Numero da decisão: 2202-003.847
Decisão: Vistos, relatados e discutidos os presentes autos. Acordam os membros do Colegiado, por maioria de votos, rejeitar a preliminar de diligência, suscitada pelo Conselheiro Marcio Henrique Sales Parada. No mérito, por maioria de votos, dar provimento parcial ao recurso para que seja considerada como verba repassada a título de pró-labore mensal por sócio o valor disposto no Contrato Social, ou seja, o valor limite de isenção para o Imposto de Renda Pessoa Física à época dos fatos geradores, considerando como distribuição de lucros a parcela excedente a esse valor. Vencido o Conselheiro Dilson Jatahy Fonseca Neto, que deu provimento integral ao recurso. Quanto à aplicação da multa, pelo voto de qualidade, aplicar a multa mais benéfica ao contribuinte conforme Portaria Conjunta RFB/PGFN nº 14/2009, vencidos os Conselheiros Martin da Silva Gesto (Relator), Junia Roberta Gouveia Sampaio e Dilson Jatahy Fonseca Neto, que reduziram a multa para trinta e três centésimos por cento, por dia de atraso, limitada ao percentual de 20% (art. 61 da Lei nº 9.430/96).
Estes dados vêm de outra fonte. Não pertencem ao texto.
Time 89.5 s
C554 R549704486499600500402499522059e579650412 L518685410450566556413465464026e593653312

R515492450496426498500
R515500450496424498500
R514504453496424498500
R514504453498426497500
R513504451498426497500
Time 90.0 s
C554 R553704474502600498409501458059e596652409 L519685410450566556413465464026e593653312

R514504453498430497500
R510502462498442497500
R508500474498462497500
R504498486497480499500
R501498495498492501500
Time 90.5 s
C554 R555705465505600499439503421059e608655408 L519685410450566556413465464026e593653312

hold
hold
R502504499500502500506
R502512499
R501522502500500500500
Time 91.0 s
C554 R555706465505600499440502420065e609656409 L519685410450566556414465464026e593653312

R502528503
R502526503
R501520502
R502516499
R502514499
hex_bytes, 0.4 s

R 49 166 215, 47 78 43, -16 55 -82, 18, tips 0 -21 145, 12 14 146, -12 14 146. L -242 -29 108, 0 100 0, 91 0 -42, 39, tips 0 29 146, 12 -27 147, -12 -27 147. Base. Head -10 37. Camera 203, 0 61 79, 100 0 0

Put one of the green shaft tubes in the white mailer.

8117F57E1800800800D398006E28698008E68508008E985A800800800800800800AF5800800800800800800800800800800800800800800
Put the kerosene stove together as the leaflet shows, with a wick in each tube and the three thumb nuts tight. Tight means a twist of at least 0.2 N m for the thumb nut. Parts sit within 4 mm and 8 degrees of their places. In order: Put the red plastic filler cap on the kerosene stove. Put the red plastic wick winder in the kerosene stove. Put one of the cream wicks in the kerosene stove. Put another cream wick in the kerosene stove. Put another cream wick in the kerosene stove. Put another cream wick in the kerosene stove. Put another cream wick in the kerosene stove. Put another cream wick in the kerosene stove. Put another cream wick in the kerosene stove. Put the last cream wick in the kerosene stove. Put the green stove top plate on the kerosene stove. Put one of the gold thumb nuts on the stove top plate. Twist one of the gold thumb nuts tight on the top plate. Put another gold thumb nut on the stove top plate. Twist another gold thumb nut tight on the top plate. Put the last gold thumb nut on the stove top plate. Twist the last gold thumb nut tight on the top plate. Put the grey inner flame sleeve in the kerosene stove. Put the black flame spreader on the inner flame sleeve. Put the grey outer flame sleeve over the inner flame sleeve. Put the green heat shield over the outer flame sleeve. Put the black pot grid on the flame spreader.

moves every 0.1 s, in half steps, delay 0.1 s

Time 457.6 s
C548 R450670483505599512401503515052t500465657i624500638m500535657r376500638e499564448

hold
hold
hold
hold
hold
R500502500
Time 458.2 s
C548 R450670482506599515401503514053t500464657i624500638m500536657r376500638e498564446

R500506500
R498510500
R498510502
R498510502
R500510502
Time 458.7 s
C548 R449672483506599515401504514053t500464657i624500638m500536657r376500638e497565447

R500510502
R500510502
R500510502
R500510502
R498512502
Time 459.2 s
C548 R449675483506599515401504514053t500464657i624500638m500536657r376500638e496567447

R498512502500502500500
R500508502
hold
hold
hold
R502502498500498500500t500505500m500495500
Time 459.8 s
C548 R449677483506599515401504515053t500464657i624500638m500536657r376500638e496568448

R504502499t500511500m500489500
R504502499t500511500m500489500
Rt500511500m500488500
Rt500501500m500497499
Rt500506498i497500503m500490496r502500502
Foi designada a Conselheira Cecilia Dutra Pillar para redigir o voto vencedor. (assinado digitalmente) Marco Aurélio de Oliveira Barbosa - Presidente (assinado digitalmente) Martin da Silva Gesto - Relator (assinado digitalmente) Cecilia Dutra Pillar - Redatora designada Participaram da sessão de julgamento os Conselheiros Marco Aurelio de Oliveira Barbosa (Presidente), Junia Roberta Gouveia Sampaio, Dilson Jatahy Fonseca Neto, Martin da Silva Gesto, Cecilia Dutra Pillar e Marcio Henrique Sales Parada. Ausente justificadamente Rosemary Figueiroa Augusto.